Teilweise seien diese Straßen so alt, weiß Muttach, dass sie schon wieder saniert gehören. Bevor allerdings Anliegerstraßen repariert werden, stellt die Stadt sie formal fertig und erhebt die einmalig anfallenden Beiträge. Dabei gehe es auch um Gerechtigkeit, weil andernfalls statt der Anlieger der Steuerzahler dafür aufkommen würde, so der OB.

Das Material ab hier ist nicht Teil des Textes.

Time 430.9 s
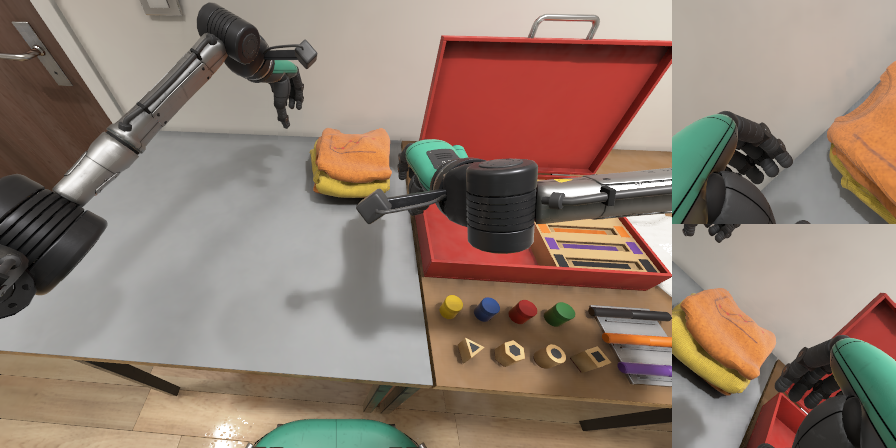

„Wir verstehen, dass Eigentümer, die nach vielen Jahren zur Beitragspflicht herangezogen werden müssen, darüber nicht glücklich sind“, sagt Muttach. Seit vielen Jahren sei es nun gängige Praxis, dass Straßen fertig ausgebaut werden. Die Stadt bietet an, dass vor der Fertigstellung auf Grundlage der Kostenschätzung eine Ablösevereinbarung abgeschlossen wird. Insbesondere bei Neubaugebieten könne der Bauherr dann die abgelösten Beiträge in seine Baufinanzierung einfließen lassen.

Stichwort

Projekt Pappelstraße

Wie Georg Straub, Fachgebietsleiter Tiefbau, dem Bauausschuss am Montag erklärte, ist das anspruchsvolle Projekt Pappelstraße eine millionenschwere Investition in die Sicherheit der Trinkwasserversorgung der Stadt. Drei Hauptleitungen werden in einer Trasse von der Allerheiligenstraße bis zur Acher und weiter bis zur L 87 verlegt. Dieses bis 2022 angelegte Projekt genieße oberste Priorität. Begonnen hatte es 2018 mit Arbeiten in der Pappelallee.
Im Zuge der Maßnahmen ab 2020 werden in der Pappelstraße auch alle Grundstücksanschlüsse und weitere Leitungen erneuert. Nach diesen Tiefbauarbeiten wird die Pappelstraße endausgebaut, samt Gehweg und einem Zebrastreifen über die Allerheiligenstraße. Auf die Anwohner werden Erschließungsbeiträge entfallen.hei

Info

Diese 30 Straßen sind betroffen

In den folgenden 30 Straßen wurden bisher noch keine Anliegerbeiträge erhoben. Eine Beitragserhebung steht dann zur Diskussion, wenn die Straße reparaturbedürftig ist und bei der Sanierung endgültig hergestellt wird:

Achern (8): Am Acherrain, Am Bölgen, Bezirksamtstraße, Franz-John-Straße, Hochsträßel, Karl-Bold-Straße, Morezstraße, Pappelstraße; Fautenbach (6): Hansjakobstraße, Im Grasgarten, Im Holzbosch, Kohlenweg, Mühlenstraße, Raiffeisenstraße; Gamshurst (1): Am Risisee; Mösbach (1): Kappelgasse; Oberachern (3): Bölgenweg, Güterstraße, Weiße Gasse; Önsbach (2): Bronnmattstraße, Gewerbestraße; Sasbachried (1): Fasanenweg; Wagshurst (8): Am Waldeck, Buschweg, Jägerweg, Langmatt, Pater-Ell-Weg, Schmiedgasse, St.-Johannes-Straße, Wagnerstraße.